Por: Rangel Alves da Costa
SAGRADA TERRA DE HOMENS VALENTES
Por mais que os governantes pretendam desqualificar os sertanejos, impingindo-lhes desde algum tempo a mendicância, a ociosidade e o desapego às formas de luta pela sobrevivência, certamente que essas esmolas oficiais degradantes não conseguirão apagar a história daqueles que viveram e ainda vivem na sagrada terra de homens valentes.
Talvez, num falso romantismo bucólico-jeca-taturesco, continuem achando que o sertão e o sertanejo se bastam na sua insignificância de ser e existir. Manifestas atitudes de discriminações e preconceitos. Nada mais do que isso, porém sem esquecer do mais grave: o sertão tem que continuar existindo assim para justificar as esmolas eleitoreiras tão necessárias para a manutenção do poder.
Esse outro Brasil que pensa o sertão não é, verdadeiramente, o Brasil do qual o faz parte e reconhece seu valor, sua história, a dignidade e honradez dos seus homens. Basta virar um balaio de corruptos, ladrões da coisa pública, quadrilheiros e uma leva do que não presta, para ver se dele saem mais engravatados, políticos com ou sem mandato, ou sertanejos. Ainda assim querem que tudo de ruim esteja configurado na terra sertaneja.
A História, por mais manipulada que possa ser, ainda assim terá muitos resquícios de verdade. E é nos seus anais que constam as façanhas, revoltas e guerras nordestinas em nome de sua libertação, do jugo imperialista e da prepotência dos Coronéis. Antônio Conselheiro, Zumbi dos Palmares, Paulo Freire, Joaquim Nabuco, Luiz Gonzaga, Lampião, Jorge Amado, Câmara Cascudo, Chico Anísio, Graciliano Ramos, Gilberto Freire, Ariano Suassuna, Irmã Dulce, Padre Cícero, só para citar alguns, são nordestinos.
Mas é noutra classe de nordestinos que reside a maior força de valorização da raça sertaneja. Falo do homem matuto, do homem do campo, daquele caipira, ser do mato e do tempo, filho da terra esturricada e caminhante nas veredas de sol maior. Digo sobre aquele que a caneta Euclidiana tão corajosamente reconheceu como sendo um forte.

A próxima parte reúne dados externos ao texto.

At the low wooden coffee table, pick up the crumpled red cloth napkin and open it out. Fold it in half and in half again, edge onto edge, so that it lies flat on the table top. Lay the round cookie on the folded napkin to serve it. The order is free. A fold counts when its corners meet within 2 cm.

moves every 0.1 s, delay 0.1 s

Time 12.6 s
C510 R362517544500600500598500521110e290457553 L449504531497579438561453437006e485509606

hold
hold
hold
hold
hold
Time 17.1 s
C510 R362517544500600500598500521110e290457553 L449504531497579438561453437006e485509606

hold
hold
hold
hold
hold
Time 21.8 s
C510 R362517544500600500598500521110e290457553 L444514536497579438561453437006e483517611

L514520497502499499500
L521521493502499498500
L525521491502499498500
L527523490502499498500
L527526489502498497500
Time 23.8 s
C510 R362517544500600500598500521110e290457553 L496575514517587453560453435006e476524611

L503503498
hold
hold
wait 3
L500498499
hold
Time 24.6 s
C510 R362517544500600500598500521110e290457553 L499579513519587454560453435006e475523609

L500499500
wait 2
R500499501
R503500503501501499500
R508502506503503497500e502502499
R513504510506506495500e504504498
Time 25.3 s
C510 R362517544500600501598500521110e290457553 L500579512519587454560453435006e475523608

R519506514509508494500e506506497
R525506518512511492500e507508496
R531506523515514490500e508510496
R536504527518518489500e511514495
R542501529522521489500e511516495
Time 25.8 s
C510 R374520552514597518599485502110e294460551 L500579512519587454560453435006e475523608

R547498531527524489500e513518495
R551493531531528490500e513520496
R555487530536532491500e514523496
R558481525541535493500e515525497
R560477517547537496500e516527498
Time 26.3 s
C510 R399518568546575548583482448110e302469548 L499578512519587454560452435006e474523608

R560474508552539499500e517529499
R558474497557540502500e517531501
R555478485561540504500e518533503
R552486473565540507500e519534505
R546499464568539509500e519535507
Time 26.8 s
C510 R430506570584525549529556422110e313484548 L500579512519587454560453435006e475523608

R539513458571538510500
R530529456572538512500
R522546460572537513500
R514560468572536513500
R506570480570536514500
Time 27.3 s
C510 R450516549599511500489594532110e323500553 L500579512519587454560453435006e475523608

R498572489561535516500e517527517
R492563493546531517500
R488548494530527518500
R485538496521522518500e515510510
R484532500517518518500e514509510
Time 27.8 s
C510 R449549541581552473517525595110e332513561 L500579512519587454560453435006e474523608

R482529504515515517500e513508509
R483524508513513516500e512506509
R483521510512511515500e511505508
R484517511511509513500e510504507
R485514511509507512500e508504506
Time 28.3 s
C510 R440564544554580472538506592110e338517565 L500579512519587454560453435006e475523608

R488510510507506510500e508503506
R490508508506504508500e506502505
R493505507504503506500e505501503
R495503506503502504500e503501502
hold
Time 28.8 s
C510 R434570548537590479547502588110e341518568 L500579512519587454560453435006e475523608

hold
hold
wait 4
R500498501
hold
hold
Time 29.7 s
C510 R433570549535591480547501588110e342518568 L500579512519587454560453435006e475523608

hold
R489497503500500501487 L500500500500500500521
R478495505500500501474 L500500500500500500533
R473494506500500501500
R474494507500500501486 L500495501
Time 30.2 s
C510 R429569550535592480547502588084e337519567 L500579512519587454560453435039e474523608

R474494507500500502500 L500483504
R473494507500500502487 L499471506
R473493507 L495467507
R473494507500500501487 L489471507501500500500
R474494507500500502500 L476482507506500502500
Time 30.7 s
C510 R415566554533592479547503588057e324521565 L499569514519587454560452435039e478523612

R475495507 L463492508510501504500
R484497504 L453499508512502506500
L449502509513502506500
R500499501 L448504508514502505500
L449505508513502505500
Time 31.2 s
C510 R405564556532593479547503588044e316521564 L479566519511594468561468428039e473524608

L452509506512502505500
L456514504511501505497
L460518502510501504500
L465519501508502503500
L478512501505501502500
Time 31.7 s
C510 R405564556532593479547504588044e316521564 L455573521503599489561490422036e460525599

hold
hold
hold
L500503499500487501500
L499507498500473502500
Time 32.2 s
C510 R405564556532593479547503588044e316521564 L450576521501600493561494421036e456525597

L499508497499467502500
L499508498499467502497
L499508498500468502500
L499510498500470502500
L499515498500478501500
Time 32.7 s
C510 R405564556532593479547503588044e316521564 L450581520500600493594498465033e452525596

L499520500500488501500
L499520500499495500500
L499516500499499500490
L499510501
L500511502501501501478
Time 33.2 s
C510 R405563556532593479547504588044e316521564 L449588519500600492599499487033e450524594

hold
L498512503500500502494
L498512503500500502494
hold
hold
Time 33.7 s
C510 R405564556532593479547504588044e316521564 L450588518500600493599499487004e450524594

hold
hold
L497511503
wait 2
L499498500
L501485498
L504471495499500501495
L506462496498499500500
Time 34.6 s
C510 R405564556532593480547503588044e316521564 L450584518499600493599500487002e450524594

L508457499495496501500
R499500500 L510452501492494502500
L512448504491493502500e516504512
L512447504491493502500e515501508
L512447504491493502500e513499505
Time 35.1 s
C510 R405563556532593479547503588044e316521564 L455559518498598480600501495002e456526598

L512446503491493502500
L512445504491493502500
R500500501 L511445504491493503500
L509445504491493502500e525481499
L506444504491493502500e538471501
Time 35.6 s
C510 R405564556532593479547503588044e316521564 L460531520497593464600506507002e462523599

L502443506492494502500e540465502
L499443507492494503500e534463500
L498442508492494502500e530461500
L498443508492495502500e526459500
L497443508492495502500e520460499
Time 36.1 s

E cito também aqueles beiradeiros que Donald Pierson encontrou às margens do Velho Chico para entender e descrever a sociologia de um povo que se confunde com a luta pela sobrevivência.
Tendo como cenário e paisagem o contraste que a criação permitiu, no mesmo céu que voa a jaçanã e a sabiá há o azul sem nuvem e sem esperança de chuva; na mesma mataria onde se esconde o preá e o teiú há a feiúra das árvores mortas, das folhagens acinzentadas, dos troncos fragilizados, dos galhos retorcidos; debaixo da mesma luz do luar tão bonito se ouve o choro da criança faminta, o aperreio do pai que não sabe mais o que fazer. Mas também se ouve o grito silencioso da oração, da prece, da fé inabalável de um povo que faz de cada tapera um templo divino.
Nesses sertões que se espalham em quadrante, tantas vezes tristes demais de compartilhar e doloridos demais de se viver, estão os caminhos dos vaqueiros, dos aboiadores, dos pequenos agricultores, dos comboeiros, das lavadeiras, das fateiras, dos feirantes, das parteiras, dos plantadores de sonhos e coletores de esperanças. Tudo em meio às secas, esturricamentos da terra, suores cortantes na pele, horizontes abrasados que se avolumam em quentura a cada dia que passa sem chuva. E tudo é sentido, dolorosamente sofrido, mas jamais dito que amanhã não será um dia melhor.
Lá, nesse sertão de meu Deus, o povo pobre muitas vezes se alimenta da dignidade. Não se farta de caviar comprado com dinheiro público, não come a lagosta da licitação fraudada, não bebe o uísque da verba desviada, não se empanturra de vinho importado adquirido de lobistas. Muitas vezes não há nada cozinhando no fogão de lenha, as panelas estão vazias, falta até água para beber. Falta tudo, mas sobra honradez, caráter, decência, seriedade.
E só mesmo numa sagrada terra de homens valentes para a vida ser vivida em plenitude, em meio à alegria e ao sofrimento, para que o sertanejo conheça suas fronteiras e seus limites e não mais se assuste ou se espante com aquilo que para outros seria igual à morte.